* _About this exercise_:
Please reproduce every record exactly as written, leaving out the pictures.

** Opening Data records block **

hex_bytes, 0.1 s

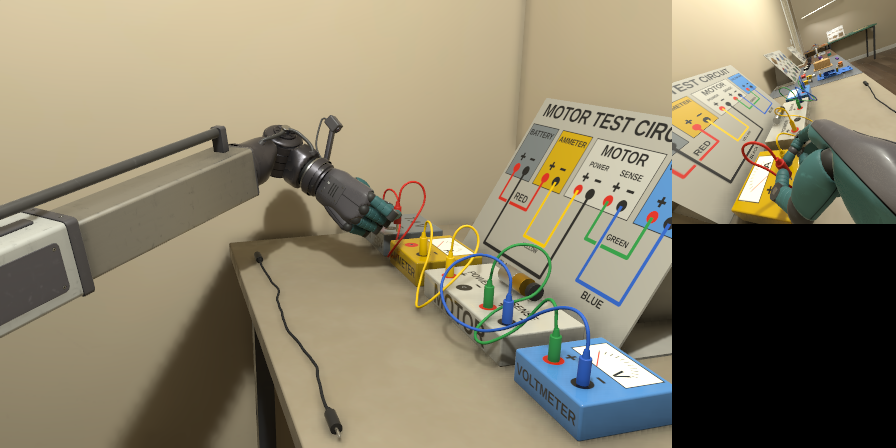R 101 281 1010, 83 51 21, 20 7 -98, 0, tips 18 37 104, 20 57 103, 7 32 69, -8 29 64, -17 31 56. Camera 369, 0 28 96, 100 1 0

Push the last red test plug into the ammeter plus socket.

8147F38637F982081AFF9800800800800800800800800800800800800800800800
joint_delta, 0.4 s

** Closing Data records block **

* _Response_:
hex_bytes, 0.1 s

R 101 281 1010, 83 51 21, 20 7 -98, 0, tips 18 37 104, 20 57 103, 7 32 69, -8 29 64, -17 31 56. Camera 369, 0 28 96, 100 1 0

Push the last red test plug into the ammeter plus socket.

8147F38637F982081AFF9800800800800800800800800800800800800800800800
joint_delta, 0.4 s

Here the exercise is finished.